A longer account of my work, interests, and what drives me — updated as things evolve.
I'm Bello Tukur, a Senior AI Engineer at Awarri, working at the frontier of intelligent systems — speech AI, large language models, and advanced machine learning. I studied Mechanical Engineering at Ahmadu Bello University, and my real through-line has always been the same: building technology, understanding complex systems, and chasing the question of what intelligence actually is.
That instinct matured from building and thinking about machines into a deeper pursuit — how intelligence emerges, how it can be modelled, and how it might be extended beyond the current limits of human and machine capability.
My work spans some of the core layers of modern AI: speech-to-text, text-to-speech, large language models, and the infrastructure that turns models into real products.
I’m most interested in the path from first principles to production, understanding architectural components of ML models deeply, and building it into something reliable enough for people to use in the real world.
Before Awarri, I served as Lead AI Engineer at Uniccon Group, where I led the AI team building the first African humanoid robot. That project sits at a fascinating junction of robotics, embodied intelligence, and human-centred AI — and it shaped how I think about AI not merely as software, but as something that perceives, reasons, and acts in the physical world.
Across my career I've worked on machines that can hear, speak, and think — and I remain drawn to the interfaces between those capabilities.
A major intellectual thread in my work is the intersection of computational neuroscience and AI. I've engaged seriously with ideas from Numenta's cortical column theory, the hypothesis that the neocortex operates through a common algorithm of prediction, reference frames, and sparse distributed representations.

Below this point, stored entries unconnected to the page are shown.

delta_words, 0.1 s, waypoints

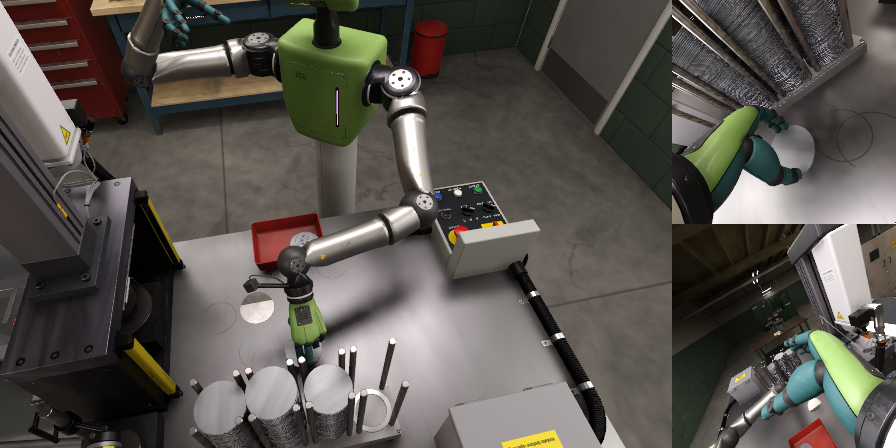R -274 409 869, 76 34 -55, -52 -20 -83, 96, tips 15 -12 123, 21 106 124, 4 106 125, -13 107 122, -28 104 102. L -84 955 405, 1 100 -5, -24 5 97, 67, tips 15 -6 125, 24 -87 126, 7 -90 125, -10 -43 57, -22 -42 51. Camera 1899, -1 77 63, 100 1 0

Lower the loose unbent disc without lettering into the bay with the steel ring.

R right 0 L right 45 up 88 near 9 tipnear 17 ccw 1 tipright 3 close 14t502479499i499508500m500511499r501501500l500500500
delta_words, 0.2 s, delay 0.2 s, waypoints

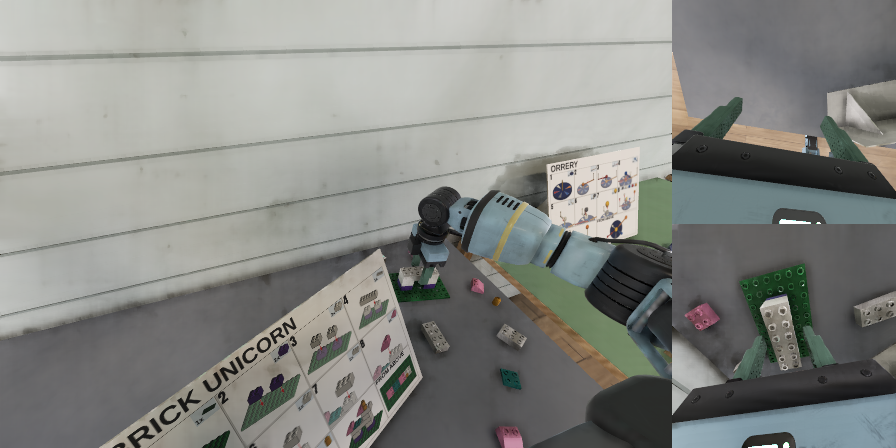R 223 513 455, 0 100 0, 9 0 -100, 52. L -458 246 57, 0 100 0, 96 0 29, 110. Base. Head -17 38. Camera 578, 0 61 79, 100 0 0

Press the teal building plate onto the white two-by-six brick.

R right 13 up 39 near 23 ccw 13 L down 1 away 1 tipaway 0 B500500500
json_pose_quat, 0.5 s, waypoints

I've also been involved with BMM MIT research to deepen my understanding of intelligence from first principles. The animating question is: what can understanding the brain actually teach us about building better AI? I believe the answer is: quite a lot — and we're only beginning to find out.
I think about the long arc of intelligence — how it evolves, compounds, and may transform civilisation. I'm genuinely interested in helping drive the emergence of what I think of as utopian intelligence civilisations: futures in which advanced intelligence, science, and engineering unlock flourishing at scales humanity has barely imagined.
For me, AI is not just about automation or benchmarks. It is part of a much larger civilizational project — one in which understanding mind and building intelligence may be among the most important things we can do.
I play chess — and think about it the same way I think about AI: a domain of deep pattern, long-horizon strategy, and emergent complexity. I hike whenever I can; sustained motion through physical space clarifies thought in a way nothing else does. And I play badminton almost every day — the most consistent part of my routine, and probably the best thing for my sanity.